For the old school Homeworld fans
You see, Gearbox’s hands-off approach to the game has meant that some of the original bugs and flaws remain. For instance, in Return to Kharak, there’s a bug that prevents you from jumping to the next level if you capture two attack frigates or manage to save all six cryotrays. It’s sufficiently notable that even game walkthroughs mention it to avoid you making the same mistake and yet it remains there, 16 years later.

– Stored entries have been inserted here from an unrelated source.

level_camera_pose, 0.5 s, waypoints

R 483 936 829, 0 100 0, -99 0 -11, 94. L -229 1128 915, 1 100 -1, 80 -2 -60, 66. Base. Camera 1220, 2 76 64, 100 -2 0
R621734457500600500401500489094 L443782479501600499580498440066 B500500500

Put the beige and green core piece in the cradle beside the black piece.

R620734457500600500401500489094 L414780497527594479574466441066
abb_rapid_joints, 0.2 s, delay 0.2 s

I don’t know if there were technical reasons behind this, but the graphics upgrade doesn’t stretch to improving the capital ship explosions. In the original, when you went all-out on an enemy carrier, mothership or shipyard, small fires would begin to break out across the surface. There is no greater joy than to zoom in your camera up close and watch the ship slowly burn itself out from the inside. Unfortunately, when the ship actually explodes, the area around it flashes to solid white — a theatrical bait-and-switch as the ship model is replaced with pre-rendered debris. It’s the digital equivalent of the old-timey special effect where a magician would let off a smoke grenade, the camera would pause, and the magician would walk off screen. I’m sure it would have been difficult here to implement a more detailed effect here, but it would have been utterly fantastic to watch the ships break apart in agonizing detail.
Should you play it?
Homeworld and Homeworld 2 are a pair of beautiful, clever, groundbreaking games that deserve to be played. Their place in history is assured and they sit cheek-by-jowel alongside Doom, Goldeneye N64, Red Alert and Half-Life as generational touchstones. If your entire experience of real-time simulation games begins and ends at Starcraft, then I cannot recommend this to you enough. If you already love the game and just want to know if Gearbox have fucked it up, then I can reassure that no, it hasn’t.

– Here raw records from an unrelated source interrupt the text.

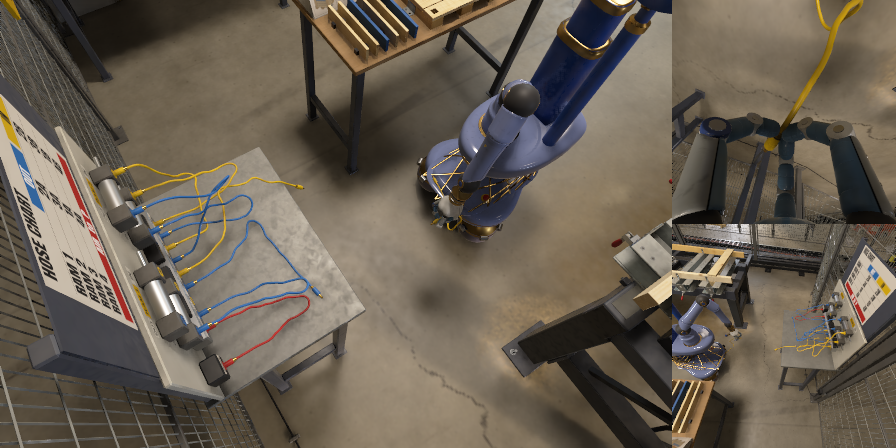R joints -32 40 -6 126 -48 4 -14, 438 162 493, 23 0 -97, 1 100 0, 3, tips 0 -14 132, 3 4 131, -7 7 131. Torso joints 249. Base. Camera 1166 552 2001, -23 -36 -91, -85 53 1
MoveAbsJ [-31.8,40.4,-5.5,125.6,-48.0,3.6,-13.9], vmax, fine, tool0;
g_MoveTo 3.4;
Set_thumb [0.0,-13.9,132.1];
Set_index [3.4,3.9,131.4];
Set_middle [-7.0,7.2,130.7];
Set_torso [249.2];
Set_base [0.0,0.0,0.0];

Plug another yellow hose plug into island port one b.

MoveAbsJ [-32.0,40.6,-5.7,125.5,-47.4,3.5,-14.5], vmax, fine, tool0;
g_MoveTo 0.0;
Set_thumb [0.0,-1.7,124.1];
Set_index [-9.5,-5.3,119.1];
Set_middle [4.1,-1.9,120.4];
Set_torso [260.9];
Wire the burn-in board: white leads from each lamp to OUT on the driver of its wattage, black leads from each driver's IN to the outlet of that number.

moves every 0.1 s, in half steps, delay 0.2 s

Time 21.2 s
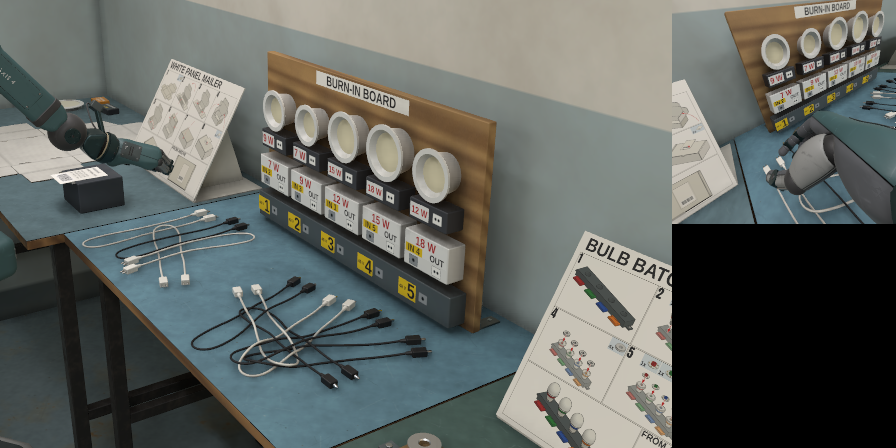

If you already love the game and just want to know if Gearbox have fucked it up, then I can reassure that no, it hasn’t.
No matter how polished and beautiful these games are, the point deserves repeating that the biggest, newest 3D space-based real time simulation is a remastered edition of two titles that are 16 and 12 years old. Fundamentally, bringing them back is valuable, great work, but it only serves to remind players of what they aren’t getting today. The Homeworld: Remastered Collection is the opiate you’ll use to get between fixes of the good stuff. There’s no guarantee that Gearbox will make a sequel unless this offering is wildly successful, but having played it for the last week or so, I’ve now got a very particular desire for Homeworld 3.

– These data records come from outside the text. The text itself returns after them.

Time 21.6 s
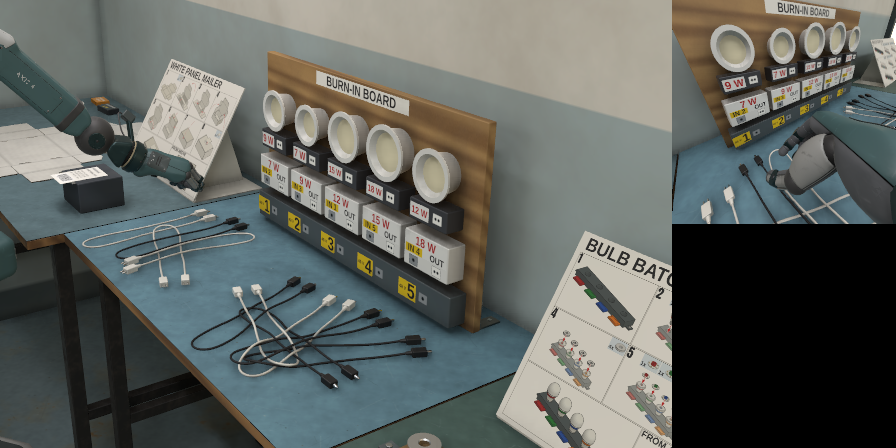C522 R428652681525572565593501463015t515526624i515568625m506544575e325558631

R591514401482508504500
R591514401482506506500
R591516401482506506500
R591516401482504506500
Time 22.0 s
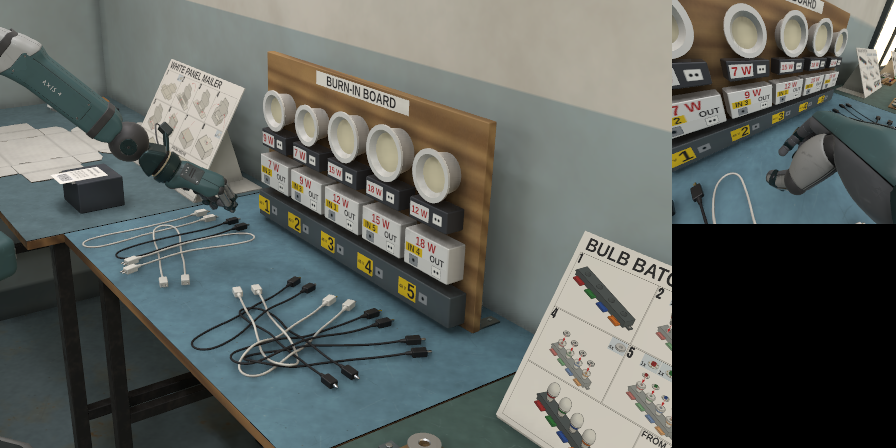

Random Notes from a Homeworld superfan:
– Those who know that I’ve been reviewing this game have asked me one question over all others: does prog-rock tunesmith’s Yes’ The Ladder remain in the game? Unfortunately, due to licensing issues, the song has been cut, but to soften the blow, it’s embedded below.
– I had entirely forgotten how much Barber’s Adagio for strings is played in the early stages of the game. You can either suffer through it, or do yourself a favor and grab Bear McCreary’s Battlestar Galactica soundtrack albums, they work perfectly with the game.
– Gearbox found the DAT tapes of the original recording sessions, and I privately hoped that maybe some alternate takes would be used. For instance, when Fleet Command relays the news of Kharak’s scourging, it’s delivered in an utterly emotionless monotone.